董园面无表情地看着他,把手里的酒瓶往墙上掼。
瓶渣飞溅,满屋酒味。
她像是醉了,又没醉。
站起身,一把掀翻面前的桌子。
接着就是椅子,全部踢翻在地。
她在发泄,在反抗过往的委屈,不公。
可惜已经晚了,她只能对着桌椅板凳去发泄。
然后,她转过身,喘息着推开卧室门。
来到床边。
柔声喊:“小雨,妈妈带你去医院好不好?”
她碰到阮雨的手臂,阮雨控制不住地轻颤了下,而后睁开眼。
董园收回手,哭着从柜子里拿了上衣和裤子给她穿上。
她背对着阮雨,跪在地上,抓住她的胳膊搭在肩头,感受到她颤抖的身体。
董园终于抑制不住地痛哭起来。
“妈妈,妈妈带你走。”她胡乱擦了把脸,可眼泪还是汹涌而下,她站起身,揽住阮雨的腿弯,把她背在背上,“妈妈这就带你走,以后,你想干什么就干什么,想吃就吃,想睡就睡,好不好?”
阮雨的身体还在颤抖着,眼泪沾湿她的颈侧。
董园背着她往外走。
阮大成捂着脑袋,拦住路,“你不能带她出去,而且我也没同意离婚。
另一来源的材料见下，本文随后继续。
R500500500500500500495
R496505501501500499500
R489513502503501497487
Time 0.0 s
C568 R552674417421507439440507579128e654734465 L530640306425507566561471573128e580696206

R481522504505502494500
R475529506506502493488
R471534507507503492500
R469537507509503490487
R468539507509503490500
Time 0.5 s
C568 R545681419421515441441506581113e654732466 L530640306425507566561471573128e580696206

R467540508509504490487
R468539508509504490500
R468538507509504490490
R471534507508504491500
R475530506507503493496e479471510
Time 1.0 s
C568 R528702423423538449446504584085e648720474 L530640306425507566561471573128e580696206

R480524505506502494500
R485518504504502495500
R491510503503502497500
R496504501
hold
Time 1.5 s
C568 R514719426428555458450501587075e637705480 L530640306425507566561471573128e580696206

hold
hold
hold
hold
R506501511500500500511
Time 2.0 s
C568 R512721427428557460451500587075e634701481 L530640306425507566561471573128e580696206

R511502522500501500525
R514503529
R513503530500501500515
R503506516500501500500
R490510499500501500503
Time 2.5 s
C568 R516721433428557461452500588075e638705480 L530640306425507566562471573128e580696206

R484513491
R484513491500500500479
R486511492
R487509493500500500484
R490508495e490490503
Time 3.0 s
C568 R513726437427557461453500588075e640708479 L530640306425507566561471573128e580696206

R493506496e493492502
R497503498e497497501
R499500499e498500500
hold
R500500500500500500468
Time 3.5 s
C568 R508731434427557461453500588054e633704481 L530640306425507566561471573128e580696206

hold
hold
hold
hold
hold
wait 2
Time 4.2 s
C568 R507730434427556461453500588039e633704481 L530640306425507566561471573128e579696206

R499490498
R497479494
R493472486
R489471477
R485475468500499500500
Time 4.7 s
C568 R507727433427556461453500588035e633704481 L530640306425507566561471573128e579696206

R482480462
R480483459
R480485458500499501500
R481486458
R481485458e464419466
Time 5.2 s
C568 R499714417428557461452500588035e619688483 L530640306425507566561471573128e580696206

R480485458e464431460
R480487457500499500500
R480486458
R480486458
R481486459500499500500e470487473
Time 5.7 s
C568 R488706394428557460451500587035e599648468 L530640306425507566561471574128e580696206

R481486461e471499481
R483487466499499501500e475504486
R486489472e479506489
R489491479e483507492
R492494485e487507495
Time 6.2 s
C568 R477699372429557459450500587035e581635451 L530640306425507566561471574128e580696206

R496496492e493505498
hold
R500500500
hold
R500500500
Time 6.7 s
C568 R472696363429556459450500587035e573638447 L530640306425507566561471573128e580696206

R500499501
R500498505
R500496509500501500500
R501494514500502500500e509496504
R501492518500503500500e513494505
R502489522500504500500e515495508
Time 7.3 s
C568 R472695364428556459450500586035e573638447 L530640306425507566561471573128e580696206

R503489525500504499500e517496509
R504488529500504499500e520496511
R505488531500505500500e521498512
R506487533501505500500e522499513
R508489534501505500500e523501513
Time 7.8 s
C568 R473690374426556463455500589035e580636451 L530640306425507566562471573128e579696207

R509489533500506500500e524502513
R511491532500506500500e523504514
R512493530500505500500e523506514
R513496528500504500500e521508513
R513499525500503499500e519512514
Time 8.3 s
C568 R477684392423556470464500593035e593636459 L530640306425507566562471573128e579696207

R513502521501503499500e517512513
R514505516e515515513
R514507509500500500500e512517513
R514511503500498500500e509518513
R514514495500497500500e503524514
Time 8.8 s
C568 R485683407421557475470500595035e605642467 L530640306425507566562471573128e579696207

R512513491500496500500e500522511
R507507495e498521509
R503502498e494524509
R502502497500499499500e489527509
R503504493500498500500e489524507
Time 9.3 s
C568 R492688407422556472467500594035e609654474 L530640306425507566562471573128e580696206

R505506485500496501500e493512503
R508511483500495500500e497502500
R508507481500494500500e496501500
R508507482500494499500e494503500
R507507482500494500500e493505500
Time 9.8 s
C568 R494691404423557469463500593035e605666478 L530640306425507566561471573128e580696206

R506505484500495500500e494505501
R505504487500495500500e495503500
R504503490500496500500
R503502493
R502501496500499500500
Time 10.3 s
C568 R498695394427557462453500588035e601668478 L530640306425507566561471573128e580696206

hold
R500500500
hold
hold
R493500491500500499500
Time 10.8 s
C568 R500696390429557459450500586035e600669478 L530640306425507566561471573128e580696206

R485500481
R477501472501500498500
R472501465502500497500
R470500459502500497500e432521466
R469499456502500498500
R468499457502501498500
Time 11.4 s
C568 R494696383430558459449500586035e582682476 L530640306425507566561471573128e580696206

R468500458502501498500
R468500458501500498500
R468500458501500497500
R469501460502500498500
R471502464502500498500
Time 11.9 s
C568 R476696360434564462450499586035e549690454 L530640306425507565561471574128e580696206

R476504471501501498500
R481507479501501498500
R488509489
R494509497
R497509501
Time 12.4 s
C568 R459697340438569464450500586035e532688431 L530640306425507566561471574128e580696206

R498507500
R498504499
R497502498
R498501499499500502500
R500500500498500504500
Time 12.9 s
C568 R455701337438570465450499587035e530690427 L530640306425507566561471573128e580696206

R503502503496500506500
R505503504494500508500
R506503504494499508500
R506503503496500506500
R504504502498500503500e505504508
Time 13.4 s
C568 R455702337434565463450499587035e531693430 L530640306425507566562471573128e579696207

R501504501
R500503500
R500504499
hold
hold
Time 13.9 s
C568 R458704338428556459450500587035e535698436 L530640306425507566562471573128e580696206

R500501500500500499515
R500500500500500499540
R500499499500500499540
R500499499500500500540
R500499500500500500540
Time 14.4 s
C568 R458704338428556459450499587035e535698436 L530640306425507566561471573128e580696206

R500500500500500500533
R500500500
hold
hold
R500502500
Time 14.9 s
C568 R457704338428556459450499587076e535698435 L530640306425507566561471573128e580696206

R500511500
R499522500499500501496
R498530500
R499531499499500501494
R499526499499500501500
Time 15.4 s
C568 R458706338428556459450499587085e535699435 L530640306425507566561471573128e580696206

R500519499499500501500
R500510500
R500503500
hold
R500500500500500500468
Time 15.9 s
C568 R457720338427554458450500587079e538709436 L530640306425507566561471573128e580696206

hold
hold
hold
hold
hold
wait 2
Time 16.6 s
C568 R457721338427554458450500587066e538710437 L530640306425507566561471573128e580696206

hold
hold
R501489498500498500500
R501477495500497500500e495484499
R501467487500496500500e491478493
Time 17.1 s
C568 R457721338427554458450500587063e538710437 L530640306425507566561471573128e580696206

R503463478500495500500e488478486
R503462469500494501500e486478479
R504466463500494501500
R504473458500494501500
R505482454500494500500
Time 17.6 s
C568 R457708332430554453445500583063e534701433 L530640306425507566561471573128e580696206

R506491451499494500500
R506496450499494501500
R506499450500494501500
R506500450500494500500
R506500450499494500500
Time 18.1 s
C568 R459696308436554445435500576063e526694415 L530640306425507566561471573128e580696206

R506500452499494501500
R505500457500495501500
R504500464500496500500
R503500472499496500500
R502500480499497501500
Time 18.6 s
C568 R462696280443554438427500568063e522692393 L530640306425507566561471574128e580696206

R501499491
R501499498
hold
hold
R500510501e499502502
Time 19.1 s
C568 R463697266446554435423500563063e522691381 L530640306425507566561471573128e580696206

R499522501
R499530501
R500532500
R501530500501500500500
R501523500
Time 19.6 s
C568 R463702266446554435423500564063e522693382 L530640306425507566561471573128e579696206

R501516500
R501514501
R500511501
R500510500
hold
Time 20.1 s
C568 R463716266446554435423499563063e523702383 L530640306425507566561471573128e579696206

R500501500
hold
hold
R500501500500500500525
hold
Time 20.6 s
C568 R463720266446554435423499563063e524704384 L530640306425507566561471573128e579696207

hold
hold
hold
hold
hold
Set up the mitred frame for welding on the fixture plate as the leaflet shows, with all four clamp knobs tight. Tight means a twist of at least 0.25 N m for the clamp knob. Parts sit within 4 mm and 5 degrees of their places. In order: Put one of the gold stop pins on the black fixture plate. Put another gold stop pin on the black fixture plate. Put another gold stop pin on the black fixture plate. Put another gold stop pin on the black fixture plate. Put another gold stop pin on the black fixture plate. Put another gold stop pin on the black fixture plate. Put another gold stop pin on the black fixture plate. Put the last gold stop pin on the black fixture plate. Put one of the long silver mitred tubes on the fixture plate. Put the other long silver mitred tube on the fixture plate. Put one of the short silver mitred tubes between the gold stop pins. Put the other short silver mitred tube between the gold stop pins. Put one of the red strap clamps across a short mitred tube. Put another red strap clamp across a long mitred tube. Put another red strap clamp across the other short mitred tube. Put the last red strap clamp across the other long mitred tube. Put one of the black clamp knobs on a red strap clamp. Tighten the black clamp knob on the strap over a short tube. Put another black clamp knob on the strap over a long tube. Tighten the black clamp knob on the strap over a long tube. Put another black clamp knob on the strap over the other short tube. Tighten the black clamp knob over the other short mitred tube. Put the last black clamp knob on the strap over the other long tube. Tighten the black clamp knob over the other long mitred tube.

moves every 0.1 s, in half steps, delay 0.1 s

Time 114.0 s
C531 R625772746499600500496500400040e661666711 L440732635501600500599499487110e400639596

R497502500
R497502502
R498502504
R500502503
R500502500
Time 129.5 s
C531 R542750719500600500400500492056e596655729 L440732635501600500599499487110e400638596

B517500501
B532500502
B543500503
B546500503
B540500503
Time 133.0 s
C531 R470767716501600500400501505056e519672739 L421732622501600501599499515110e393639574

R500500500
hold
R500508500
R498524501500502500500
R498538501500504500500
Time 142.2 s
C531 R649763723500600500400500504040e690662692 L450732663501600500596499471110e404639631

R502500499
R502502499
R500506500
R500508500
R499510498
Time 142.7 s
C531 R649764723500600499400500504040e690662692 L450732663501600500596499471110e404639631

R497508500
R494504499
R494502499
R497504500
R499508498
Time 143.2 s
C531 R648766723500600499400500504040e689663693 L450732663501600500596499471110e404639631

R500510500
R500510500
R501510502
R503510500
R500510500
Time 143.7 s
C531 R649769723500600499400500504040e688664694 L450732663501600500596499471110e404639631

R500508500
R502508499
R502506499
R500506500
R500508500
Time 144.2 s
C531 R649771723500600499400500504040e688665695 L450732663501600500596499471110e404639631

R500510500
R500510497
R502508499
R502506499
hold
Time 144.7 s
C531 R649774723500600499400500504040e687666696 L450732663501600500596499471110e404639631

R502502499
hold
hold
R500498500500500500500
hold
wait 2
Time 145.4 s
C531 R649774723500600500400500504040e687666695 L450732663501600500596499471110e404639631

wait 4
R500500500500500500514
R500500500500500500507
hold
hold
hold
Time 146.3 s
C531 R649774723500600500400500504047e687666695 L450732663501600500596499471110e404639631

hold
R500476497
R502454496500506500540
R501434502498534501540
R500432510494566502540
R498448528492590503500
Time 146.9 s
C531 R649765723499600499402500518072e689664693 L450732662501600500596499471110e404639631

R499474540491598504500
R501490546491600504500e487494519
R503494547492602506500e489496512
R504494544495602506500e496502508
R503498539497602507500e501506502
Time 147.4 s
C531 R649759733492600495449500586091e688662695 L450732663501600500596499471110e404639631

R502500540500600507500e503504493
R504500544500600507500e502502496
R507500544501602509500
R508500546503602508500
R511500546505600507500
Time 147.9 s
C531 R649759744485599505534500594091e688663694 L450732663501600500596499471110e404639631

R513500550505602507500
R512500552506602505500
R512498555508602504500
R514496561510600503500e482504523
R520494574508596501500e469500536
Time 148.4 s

”
“让开-----”
董园红着眼,流着泪,歇斯底里地嘶吼。
“谁敢挡我的路,我就杀了谁。”
她抬脚把地上的玻璃碎片往阮大成身上踢,又狠狠给了他一脚。
阮大成的脖子被玻璃扎伤,怒极了,直呼疯子疯子。
大门开了,纪冰听见声音走进来。
董园背着阮雨,跟她擦身而过。
纪冰脖子上被勒出的红痕已经发紫,双眼红肿,嘴唇裂开好几道口子,脸色憔悴不堪。